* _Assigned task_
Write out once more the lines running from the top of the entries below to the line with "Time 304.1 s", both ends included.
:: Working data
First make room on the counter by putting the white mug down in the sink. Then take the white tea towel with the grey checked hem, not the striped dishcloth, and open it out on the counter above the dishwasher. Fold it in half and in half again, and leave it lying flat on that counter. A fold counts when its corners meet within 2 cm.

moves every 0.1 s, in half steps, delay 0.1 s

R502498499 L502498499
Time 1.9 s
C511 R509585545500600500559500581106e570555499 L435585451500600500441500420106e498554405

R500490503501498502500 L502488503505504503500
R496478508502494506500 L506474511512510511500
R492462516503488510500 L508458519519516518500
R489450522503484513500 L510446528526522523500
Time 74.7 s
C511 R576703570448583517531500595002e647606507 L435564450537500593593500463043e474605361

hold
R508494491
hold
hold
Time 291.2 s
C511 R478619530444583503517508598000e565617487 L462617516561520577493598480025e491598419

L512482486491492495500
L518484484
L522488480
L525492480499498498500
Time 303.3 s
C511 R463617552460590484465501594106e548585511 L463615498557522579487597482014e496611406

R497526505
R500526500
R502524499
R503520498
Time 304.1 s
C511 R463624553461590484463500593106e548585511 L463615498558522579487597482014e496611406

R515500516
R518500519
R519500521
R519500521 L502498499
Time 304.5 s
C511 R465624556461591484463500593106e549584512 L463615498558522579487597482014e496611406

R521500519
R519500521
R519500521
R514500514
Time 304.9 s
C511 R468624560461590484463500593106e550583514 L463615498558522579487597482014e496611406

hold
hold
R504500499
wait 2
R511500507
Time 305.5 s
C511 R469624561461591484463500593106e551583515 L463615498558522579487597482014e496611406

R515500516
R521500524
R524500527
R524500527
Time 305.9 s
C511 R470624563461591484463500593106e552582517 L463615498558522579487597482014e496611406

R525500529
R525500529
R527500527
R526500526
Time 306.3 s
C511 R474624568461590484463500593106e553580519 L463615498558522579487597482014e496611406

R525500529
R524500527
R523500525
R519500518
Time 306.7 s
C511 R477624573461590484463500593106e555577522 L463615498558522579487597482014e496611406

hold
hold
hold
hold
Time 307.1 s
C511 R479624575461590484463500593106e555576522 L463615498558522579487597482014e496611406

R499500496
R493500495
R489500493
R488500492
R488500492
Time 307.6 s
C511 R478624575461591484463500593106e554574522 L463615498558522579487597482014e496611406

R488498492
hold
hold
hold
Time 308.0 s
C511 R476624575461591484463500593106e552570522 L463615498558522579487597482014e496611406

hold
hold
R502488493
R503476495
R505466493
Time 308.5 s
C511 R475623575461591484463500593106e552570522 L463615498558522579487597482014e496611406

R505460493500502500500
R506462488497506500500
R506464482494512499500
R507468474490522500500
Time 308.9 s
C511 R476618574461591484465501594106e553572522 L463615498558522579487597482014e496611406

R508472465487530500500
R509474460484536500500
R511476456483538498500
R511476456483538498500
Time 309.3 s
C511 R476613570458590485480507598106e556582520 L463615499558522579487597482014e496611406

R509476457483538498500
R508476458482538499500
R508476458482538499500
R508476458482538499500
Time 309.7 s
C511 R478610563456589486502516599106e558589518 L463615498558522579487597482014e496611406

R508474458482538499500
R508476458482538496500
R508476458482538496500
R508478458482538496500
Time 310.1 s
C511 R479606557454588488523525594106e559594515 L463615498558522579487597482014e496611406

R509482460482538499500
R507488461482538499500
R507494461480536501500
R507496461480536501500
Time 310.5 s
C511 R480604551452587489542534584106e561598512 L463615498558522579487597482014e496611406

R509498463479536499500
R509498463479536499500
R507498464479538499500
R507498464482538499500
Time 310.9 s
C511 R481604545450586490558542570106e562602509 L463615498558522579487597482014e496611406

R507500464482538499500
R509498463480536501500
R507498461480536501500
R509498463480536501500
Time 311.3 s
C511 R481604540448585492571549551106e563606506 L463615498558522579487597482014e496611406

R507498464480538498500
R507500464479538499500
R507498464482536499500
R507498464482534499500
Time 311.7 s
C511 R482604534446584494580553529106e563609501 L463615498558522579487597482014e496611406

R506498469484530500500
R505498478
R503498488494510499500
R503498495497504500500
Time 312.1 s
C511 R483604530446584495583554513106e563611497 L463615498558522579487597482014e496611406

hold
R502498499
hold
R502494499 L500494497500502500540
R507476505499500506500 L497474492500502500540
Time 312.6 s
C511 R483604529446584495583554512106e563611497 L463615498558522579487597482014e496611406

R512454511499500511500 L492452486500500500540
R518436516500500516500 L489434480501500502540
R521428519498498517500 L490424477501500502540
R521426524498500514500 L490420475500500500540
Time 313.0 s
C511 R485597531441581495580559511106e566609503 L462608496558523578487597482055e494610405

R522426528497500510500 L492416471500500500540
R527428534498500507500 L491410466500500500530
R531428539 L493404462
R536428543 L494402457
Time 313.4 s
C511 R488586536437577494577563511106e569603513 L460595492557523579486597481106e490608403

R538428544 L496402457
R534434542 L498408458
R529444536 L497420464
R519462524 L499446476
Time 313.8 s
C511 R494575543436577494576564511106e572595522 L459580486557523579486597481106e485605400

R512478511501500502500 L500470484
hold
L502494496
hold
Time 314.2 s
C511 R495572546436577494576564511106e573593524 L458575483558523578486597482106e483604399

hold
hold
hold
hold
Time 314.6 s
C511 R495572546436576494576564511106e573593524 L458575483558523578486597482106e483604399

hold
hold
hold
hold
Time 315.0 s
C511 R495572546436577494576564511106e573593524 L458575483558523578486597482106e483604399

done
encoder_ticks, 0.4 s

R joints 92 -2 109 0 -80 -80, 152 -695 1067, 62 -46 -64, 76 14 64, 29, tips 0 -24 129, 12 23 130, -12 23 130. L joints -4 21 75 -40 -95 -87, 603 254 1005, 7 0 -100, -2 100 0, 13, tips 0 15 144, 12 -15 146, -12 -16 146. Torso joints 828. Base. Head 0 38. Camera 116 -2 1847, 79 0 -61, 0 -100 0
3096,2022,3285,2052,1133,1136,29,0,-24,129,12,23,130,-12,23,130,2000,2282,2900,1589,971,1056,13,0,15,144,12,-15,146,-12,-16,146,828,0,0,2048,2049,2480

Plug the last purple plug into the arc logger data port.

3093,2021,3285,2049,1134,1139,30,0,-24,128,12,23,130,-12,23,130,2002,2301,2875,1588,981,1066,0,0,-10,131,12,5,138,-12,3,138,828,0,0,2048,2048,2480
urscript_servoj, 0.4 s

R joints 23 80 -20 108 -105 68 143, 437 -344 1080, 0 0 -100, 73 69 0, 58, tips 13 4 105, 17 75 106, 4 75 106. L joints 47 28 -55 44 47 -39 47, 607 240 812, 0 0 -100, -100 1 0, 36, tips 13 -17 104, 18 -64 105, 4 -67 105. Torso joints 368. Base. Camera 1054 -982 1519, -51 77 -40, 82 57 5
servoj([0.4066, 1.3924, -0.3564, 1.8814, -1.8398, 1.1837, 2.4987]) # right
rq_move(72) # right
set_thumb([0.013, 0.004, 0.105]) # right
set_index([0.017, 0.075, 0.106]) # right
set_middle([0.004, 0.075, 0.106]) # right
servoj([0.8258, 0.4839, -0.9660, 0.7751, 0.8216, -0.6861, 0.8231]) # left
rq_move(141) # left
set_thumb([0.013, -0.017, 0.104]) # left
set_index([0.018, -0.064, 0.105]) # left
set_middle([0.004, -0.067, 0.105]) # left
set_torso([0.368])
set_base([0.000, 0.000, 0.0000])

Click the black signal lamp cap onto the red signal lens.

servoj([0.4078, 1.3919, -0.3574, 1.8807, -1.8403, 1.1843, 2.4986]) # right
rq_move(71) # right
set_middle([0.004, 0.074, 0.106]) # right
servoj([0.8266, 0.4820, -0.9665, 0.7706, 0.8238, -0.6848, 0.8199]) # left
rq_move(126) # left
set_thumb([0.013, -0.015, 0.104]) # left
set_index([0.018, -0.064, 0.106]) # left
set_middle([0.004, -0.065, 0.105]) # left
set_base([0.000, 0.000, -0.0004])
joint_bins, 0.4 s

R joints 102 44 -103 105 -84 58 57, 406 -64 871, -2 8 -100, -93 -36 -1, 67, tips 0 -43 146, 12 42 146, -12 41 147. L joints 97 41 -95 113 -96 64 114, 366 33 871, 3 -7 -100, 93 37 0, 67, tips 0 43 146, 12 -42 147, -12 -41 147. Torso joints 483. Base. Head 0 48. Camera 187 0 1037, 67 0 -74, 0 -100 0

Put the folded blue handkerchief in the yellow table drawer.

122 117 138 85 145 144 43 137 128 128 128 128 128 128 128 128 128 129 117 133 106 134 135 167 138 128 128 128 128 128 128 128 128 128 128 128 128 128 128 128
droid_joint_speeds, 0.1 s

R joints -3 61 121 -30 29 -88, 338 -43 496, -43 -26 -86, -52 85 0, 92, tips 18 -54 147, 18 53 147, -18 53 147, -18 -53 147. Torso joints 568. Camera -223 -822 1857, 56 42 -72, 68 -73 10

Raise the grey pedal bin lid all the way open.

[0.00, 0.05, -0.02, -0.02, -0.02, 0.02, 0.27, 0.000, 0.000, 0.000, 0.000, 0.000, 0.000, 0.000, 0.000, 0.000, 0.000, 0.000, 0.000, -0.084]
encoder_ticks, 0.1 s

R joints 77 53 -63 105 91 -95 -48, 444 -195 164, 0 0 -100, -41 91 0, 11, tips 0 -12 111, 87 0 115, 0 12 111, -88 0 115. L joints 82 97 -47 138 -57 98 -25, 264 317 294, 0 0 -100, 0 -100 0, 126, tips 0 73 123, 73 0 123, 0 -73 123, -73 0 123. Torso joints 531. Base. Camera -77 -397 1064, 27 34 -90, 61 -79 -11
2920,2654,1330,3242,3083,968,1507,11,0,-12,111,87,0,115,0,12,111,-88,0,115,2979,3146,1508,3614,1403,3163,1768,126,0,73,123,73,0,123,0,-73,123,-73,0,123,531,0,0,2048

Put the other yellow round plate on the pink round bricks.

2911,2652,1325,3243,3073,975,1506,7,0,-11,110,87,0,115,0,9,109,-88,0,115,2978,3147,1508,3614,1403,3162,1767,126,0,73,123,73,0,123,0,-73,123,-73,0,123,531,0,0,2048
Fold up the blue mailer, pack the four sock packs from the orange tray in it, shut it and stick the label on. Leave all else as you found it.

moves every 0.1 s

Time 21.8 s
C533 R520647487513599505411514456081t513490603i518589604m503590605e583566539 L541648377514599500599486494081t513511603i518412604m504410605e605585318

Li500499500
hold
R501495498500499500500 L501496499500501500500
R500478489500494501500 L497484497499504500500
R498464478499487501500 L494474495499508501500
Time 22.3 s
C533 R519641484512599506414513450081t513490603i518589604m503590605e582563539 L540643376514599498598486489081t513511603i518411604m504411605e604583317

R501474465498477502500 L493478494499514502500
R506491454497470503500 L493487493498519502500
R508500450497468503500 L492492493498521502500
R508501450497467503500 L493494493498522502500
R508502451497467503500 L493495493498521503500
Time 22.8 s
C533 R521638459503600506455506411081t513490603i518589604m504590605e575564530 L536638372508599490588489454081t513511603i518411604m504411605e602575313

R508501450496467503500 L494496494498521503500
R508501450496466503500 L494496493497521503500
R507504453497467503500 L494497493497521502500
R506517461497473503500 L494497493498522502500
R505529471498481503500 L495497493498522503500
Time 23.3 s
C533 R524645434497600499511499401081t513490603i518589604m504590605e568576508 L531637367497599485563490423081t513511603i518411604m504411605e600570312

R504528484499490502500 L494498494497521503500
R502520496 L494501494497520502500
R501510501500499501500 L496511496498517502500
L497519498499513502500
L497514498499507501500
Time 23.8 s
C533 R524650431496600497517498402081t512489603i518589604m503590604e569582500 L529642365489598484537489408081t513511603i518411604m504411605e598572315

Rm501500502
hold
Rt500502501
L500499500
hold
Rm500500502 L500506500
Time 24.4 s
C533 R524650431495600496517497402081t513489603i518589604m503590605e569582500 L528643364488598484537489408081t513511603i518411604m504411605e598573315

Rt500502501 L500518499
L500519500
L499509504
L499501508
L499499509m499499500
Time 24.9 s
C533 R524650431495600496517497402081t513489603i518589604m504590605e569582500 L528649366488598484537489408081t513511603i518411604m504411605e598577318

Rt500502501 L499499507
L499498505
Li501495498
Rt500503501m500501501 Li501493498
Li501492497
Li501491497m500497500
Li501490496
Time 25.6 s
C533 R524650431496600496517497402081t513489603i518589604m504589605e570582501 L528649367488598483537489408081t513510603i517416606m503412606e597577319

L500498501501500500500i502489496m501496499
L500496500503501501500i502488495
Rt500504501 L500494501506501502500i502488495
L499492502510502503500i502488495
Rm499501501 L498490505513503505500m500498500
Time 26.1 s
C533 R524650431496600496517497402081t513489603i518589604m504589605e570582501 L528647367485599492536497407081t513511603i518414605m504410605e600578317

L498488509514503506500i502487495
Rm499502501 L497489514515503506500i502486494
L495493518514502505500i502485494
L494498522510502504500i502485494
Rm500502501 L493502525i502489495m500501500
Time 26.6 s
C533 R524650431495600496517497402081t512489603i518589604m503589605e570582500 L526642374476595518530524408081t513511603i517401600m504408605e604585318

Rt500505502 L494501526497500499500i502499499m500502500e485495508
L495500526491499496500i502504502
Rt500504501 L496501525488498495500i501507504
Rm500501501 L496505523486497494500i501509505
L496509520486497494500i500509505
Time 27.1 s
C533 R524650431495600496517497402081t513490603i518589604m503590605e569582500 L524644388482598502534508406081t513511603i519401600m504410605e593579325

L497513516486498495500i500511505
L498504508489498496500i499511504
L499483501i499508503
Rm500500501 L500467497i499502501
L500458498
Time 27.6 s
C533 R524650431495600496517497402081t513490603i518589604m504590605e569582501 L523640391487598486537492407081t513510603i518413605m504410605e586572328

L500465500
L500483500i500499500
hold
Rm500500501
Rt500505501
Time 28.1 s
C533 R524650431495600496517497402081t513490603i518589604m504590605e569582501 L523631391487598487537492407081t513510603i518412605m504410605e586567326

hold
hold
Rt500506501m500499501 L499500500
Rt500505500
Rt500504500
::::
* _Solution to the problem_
First make room on the counter by putting the white mug down in the sink. Then take the white tea towel with the grey checked hem, not the striped dishcloth, and open it out on the counter above the dishwasher. Fold it in half and in half again, and leave it lying flat on that counter. A fold counts when its corners meet within 2 cm.

moves every 0.1 s, in half steps, delay 0.1 s

R502498499 L502498499
Time 1.9 s
C511 R509585545500600500559500581106e570555499 L435585451500600500441500420106e498554405

R500490503501498502500 L502488503505504503500
R496478508502494506500 L506474511512510511500
R492462516503488510500 L508458519519516518500
R489450522503484513500 L510446528526522523500
Time 74.7 s
C511 R576703570448583517531500595002e647606507 L435564450537500593593500463043e474605361

hold
R508494491
hold
hold
Time 291.2 s
C511 R478619530444583503517508598000e565617487 L462617516561520577493598480025e491598419

L512482486491492495500
L518484484
L522488480
L525492480499498498500
Time 303.3 s
C511 R463617552460590484465501594106e548585511 L463615498557522579487597482014e496611406

R497526505
R500526500
R502524499
R503520498
Time 304.1 s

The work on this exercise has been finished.